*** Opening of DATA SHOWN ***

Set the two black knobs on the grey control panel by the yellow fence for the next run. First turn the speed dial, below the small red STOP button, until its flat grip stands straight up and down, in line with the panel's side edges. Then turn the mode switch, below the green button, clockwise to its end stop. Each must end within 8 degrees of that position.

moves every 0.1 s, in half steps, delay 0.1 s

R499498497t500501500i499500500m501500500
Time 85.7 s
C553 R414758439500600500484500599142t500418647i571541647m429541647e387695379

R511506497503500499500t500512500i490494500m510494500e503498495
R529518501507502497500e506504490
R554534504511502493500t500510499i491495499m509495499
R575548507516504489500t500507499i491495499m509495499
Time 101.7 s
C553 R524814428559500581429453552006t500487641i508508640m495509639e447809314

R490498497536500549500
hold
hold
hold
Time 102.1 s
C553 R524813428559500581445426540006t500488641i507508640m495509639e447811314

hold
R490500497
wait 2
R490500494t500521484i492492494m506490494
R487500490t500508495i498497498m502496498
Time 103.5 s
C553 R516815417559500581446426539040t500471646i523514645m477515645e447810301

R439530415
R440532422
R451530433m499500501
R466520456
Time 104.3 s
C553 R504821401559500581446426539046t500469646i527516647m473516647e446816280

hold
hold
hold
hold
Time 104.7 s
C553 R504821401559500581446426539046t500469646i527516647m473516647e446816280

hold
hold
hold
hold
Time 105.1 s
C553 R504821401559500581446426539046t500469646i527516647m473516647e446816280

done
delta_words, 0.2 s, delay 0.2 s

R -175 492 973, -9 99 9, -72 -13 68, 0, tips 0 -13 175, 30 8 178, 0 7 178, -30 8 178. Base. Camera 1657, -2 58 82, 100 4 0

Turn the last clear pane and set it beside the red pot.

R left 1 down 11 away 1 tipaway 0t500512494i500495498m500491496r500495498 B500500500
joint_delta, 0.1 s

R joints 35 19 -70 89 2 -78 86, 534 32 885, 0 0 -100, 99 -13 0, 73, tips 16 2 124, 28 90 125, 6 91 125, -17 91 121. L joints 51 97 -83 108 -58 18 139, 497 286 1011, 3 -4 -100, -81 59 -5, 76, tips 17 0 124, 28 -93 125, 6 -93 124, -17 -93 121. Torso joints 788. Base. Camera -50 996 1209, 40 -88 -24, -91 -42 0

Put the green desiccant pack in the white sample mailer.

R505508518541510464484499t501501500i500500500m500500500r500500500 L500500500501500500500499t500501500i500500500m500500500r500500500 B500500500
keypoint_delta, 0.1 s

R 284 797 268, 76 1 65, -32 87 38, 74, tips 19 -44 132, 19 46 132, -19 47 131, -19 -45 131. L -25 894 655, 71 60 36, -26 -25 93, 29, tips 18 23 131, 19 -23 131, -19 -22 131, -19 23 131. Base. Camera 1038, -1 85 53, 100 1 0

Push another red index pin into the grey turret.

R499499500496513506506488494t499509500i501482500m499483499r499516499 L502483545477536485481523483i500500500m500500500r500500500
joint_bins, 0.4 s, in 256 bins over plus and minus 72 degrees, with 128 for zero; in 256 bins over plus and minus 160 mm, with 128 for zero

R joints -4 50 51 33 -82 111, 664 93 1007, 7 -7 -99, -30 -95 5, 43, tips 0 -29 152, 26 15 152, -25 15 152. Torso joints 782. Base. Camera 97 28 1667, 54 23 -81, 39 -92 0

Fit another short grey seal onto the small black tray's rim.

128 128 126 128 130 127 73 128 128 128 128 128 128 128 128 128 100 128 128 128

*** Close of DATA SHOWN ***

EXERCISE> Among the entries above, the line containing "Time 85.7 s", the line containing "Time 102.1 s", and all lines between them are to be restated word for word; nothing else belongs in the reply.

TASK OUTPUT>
Time 85.7 s
C553 R414758439500600500484500599142t500418647i571541647m429541647e387695379

R511506497503500499500t500512500i490494500m510494500e503498495
R529518501507502497500e506504490
R554534504511502493500t500510499i491495499m509495499
R575548507516504489500t500507499i491495499m509495499
Time 101.7 s
C553 R524814428559500581429453552006t500487641i508508640m495509639e447809314

R490498497536500549500
hold
hold
hold
Time 102.1 s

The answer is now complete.